L’accordo è stato trovato nella città scozzese dopo due settimane di durissimi negoziati, dove migliaia di esperti hanno lavorato in rappresentanza dei propri Paesi per cercare un’intesa complessiva per rafforzare e far progredire l’Accordo di Parigi, firmato nel 2015. Ancora una volta il negoziato si è svolto lungo la linea di demarcazione tra la vecchia definizione pre-Parigi di Paesi sviluppati, con la responsabilità storica delle emissioni (e quindi il dovere di compensare le nazioni colpite dal cambiamento climatico che sono anche i minori emettitori), e i Paesi in via di sviluppo che hanno la necessità di lavorare sul proprio adattamento e mitigazione. Una divisione che però oggi vede al suo interno nuove emergenti potenze industriali, su tutte Cina, India e Brasile, che si trovano di fatto in una posizione intermedia, come anche la Russia. Nonostante tensioni dell’ultimo momento alla fine il patto c’è stato, con qualche importante ribasso, rispetto all’ultima bozza presentata. Un risultato che ha scontentato un po’ tutti. Solitamente un buon metro per definire un accordo decente.

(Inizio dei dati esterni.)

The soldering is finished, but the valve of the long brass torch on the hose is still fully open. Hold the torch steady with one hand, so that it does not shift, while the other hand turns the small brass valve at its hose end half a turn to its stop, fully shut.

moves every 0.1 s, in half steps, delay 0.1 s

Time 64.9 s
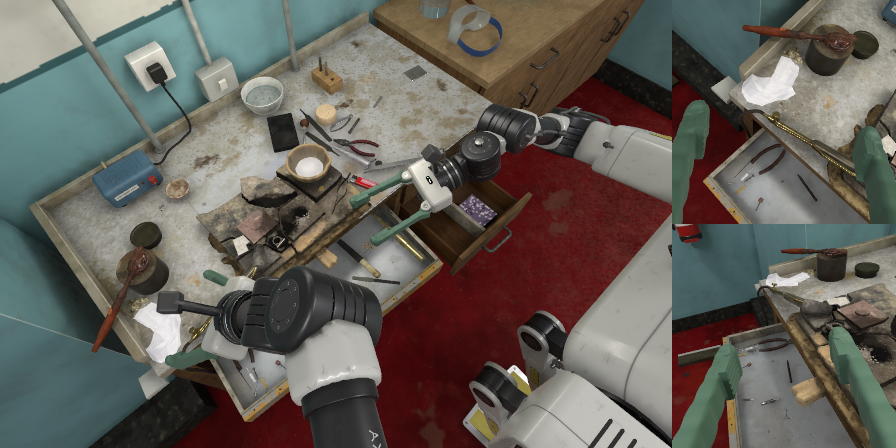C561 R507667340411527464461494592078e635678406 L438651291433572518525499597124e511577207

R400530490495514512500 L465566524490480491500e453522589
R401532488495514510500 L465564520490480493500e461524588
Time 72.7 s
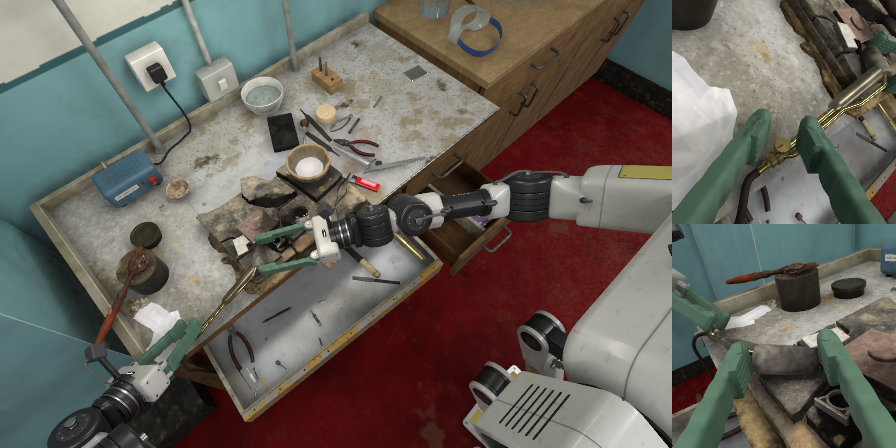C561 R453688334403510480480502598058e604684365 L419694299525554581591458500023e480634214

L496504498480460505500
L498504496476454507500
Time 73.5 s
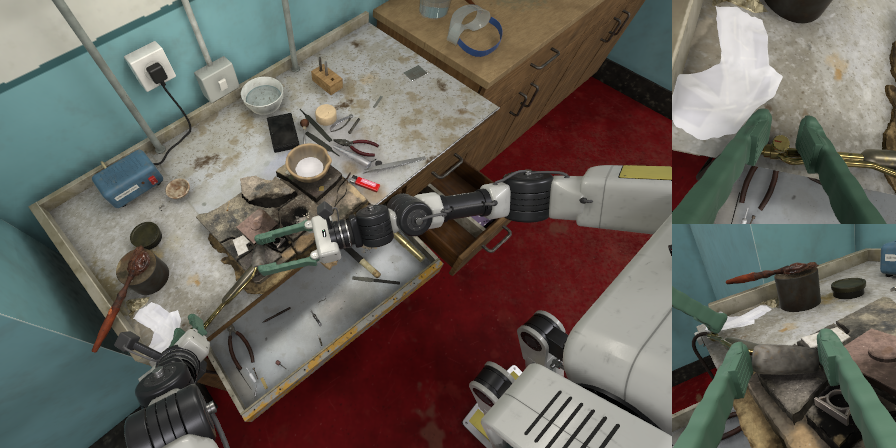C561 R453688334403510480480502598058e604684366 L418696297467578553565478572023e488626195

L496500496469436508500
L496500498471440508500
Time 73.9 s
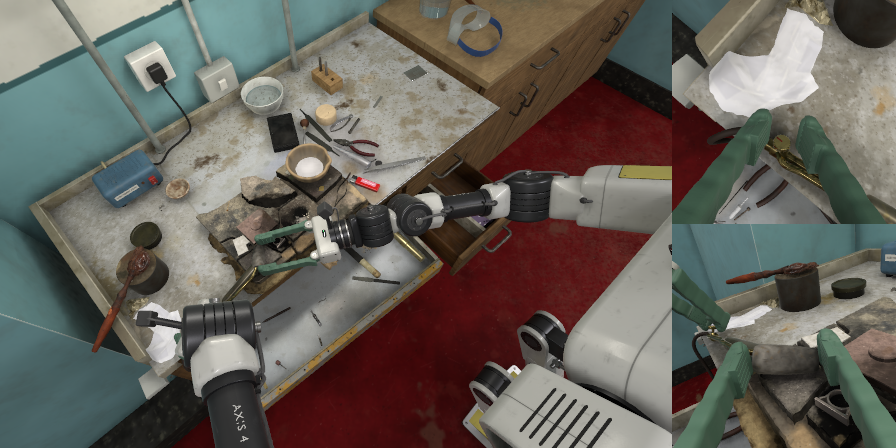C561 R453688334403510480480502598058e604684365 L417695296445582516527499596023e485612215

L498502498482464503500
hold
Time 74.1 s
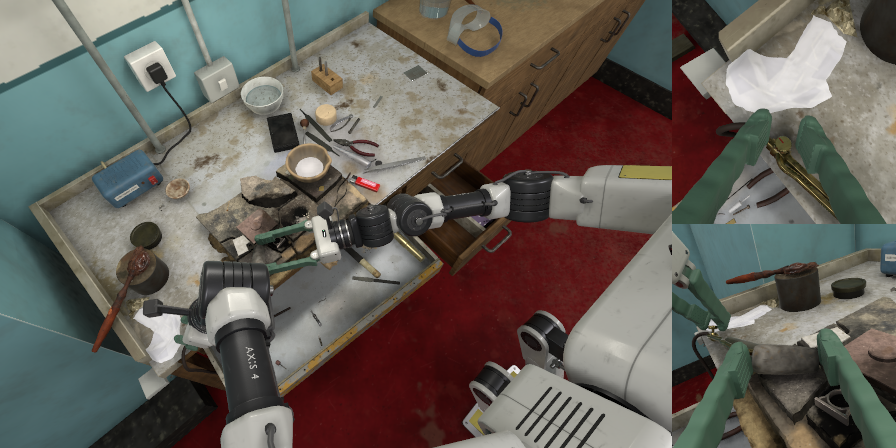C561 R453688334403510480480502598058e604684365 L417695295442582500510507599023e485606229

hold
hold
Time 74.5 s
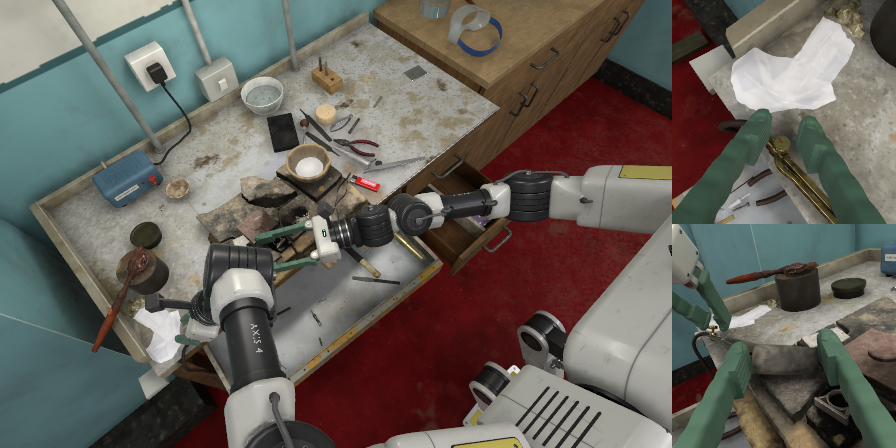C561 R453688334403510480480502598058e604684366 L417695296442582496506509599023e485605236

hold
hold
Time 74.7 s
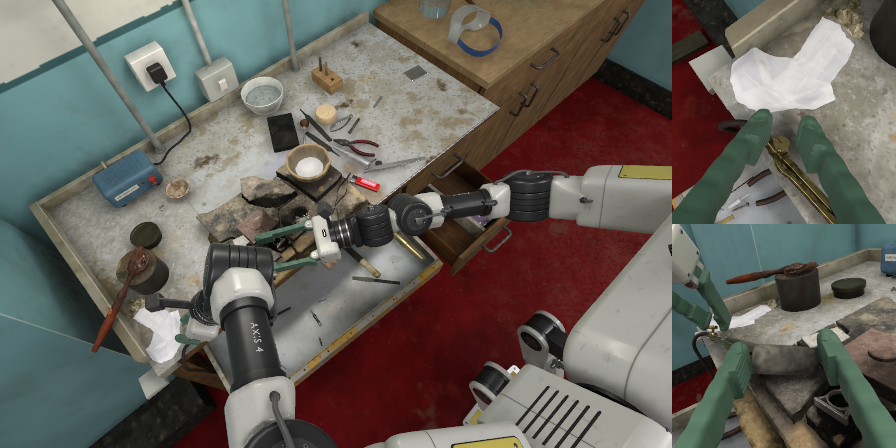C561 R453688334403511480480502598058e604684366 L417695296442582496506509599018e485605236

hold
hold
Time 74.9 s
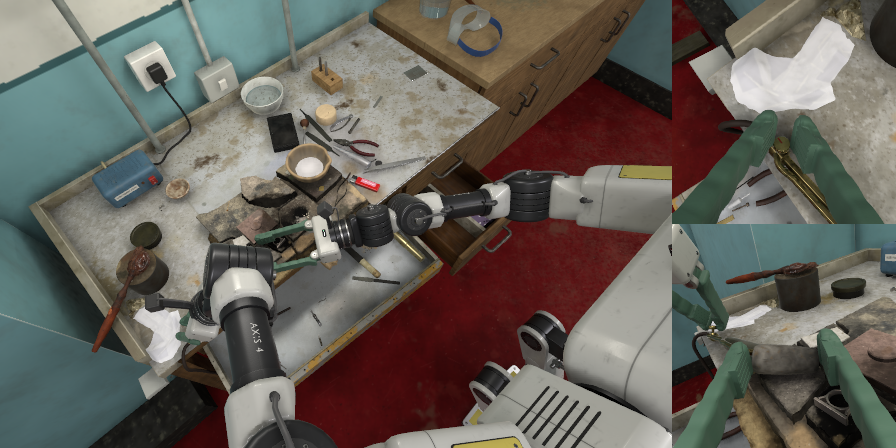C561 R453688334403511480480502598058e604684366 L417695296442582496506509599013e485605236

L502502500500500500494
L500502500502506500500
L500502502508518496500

La festa è stata rovinata dalla brusca frenata da parte dell’India (e la Cina dietro di essa) sull’eliminazione del carbone dal mix energetico. “Ridurre” invece che “eliminare l’uso del carbone” è la richiesta del ministro dell’ambiente indiano, Bhupender Yadav. Confermata invece l’intenzione di eliminare i sussidi alle fonti di combustibili fossili. Una ripicca nata a causa delle insufficienti risorse messe a disposizione dai Paesi industrializzati, che hanno rimandato al 2023 la date entro cui saranno effettivamente raggiunti i 100 miliardi di dollari l’anno fino al 2025 per rendicontazione, capacty building, adattamento e mitigazione nei paesi meno sviluppati. Nonostante questo è la prima volta che si menzionava in un documento Onu il carbone e i sussidi alle fonti fossili, perdendo così l’opportunità per azioni più efficaci, anche di tipo legale.
Obiettivi e Ndc
Nella bozza però ci sono vari elementi preziosi: non mancano i risultati importanti come la rafforzata ambizione politica di raggiungere un aumento medio delle temperature entro 1,5 gradi centigradi, con l’obiettivo di medio termine di ridurre del 45% le emissioni di Co2 entro il 2030, rispetto i livelli del 2010. Sebbene non sia definito con rilevanza come l’unico obiettivo, il testo offre chiare indicazioni sul livello di importanza di andare oltre il ‘well below 2°C ‘, dell’Accordo di Parigi.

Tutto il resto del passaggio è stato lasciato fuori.